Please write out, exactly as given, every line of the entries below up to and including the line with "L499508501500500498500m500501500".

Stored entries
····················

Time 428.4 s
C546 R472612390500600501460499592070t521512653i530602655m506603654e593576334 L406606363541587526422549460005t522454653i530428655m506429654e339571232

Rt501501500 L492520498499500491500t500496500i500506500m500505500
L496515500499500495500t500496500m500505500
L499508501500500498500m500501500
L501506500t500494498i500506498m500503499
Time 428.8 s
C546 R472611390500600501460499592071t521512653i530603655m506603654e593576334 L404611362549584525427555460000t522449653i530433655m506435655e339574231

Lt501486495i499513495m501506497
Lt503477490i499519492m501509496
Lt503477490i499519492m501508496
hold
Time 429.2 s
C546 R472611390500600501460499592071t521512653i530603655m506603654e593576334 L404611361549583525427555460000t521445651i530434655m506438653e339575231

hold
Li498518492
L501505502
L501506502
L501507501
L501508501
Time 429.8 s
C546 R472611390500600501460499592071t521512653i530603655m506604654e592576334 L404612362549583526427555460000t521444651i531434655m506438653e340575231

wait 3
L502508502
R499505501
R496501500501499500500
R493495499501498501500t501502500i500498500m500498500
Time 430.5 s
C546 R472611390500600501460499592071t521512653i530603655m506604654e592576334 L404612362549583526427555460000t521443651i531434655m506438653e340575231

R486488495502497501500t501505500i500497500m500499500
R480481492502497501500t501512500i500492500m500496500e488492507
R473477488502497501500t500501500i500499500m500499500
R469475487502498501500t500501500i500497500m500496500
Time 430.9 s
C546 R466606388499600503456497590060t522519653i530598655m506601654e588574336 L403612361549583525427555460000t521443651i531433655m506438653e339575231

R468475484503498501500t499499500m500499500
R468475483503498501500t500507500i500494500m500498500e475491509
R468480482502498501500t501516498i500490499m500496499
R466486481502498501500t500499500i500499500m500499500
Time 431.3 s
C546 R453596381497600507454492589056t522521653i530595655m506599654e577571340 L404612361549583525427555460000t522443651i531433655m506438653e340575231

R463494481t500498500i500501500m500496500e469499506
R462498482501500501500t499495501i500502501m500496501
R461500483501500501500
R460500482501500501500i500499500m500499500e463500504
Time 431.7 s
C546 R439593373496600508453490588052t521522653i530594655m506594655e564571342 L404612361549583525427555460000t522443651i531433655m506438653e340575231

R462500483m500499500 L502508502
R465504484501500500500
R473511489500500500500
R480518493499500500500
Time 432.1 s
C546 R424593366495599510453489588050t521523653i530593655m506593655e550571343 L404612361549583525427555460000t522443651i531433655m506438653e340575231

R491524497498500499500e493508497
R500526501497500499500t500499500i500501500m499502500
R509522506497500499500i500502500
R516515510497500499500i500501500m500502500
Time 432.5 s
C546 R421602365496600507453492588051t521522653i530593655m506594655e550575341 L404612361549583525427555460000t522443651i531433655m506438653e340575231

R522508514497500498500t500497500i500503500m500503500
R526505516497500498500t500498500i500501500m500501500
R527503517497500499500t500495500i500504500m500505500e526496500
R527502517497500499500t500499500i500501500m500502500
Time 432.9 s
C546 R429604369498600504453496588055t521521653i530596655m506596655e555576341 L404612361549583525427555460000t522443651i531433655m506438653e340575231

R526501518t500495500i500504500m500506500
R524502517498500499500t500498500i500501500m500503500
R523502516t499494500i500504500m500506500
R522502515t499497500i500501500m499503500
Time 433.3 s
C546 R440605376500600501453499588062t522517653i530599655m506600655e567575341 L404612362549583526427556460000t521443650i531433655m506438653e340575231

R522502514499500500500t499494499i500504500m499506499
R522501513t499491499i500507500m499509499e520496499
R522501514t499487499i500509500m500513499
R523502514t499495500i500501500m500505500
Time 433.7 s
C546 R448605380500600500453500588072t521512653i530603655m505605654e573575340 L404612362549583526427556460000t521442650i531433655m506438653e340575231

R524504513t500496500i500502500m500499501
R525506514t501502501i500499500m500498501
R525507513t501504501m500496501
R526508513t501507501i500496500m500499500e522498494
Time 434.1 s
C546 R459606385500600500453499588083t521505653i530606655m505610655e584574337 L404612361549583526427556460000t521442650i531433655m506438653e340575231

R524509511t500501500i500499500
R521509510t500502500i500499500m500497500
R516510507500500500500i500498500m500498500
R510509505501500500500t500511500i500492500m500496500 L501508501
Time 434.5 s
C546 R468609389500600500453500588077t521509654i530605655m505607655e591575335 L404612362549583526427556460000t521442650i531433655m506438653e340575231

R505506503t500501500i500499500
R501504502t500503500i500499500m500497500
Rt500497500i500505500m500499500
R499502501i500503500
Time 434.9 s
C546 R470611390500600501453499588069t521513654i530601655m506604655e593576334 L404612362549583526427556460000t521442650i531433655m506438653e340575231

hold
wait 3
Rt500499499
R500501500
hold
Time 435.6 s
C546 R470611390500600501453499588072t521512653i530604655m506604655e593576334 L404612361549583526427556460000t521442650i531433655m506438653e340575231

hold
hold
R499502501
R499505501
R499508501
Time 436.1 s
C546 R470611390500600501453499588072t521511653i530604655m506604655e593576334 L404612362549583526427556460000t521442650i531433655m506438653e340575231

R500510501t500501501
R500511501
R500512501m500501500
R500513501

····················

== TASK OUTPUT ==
Time 428.4 s
C546 R472612390500600501460499592070t521512653i530602655m506603654e593576334 L406606363541587526422549460005t522454653i530428655m506429654e339571232

Rt501501500 L492520498499500491500t500496500i500506500m500505500
L496515500499500495500t500496500m500505500
L499508501500500498500m500501500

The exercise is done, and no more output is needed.